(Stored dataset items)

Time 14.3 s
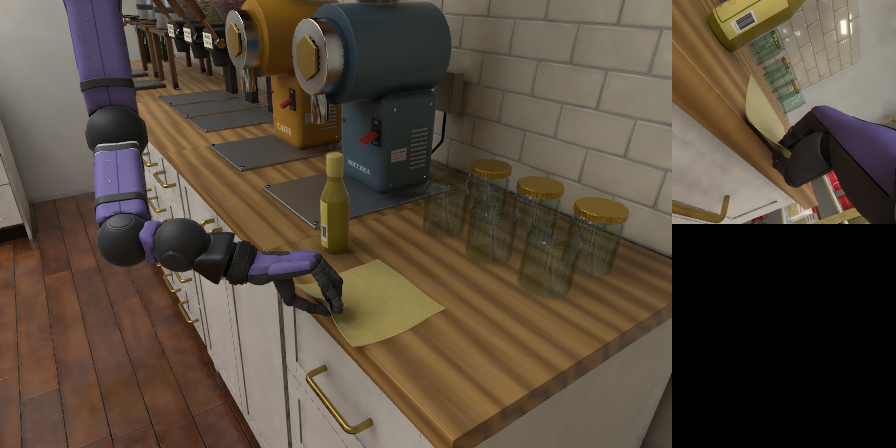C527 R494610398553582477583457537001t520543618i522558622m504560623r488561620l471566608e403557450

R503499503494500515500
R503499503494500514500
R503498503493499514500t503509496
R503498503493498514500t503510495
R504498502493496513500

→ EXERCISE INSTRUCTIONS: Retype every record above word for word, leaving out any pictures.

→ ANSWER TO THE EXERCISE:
Time 14.3 s
C527 R494610398553582477583457537001t520543618i522558622m504560623r488561620l471566608e403557450

R503499503494500515500
R503499503494500514500
R503498503493499514500t503509496
R503498503493498514500t503510495
R504498502493496513500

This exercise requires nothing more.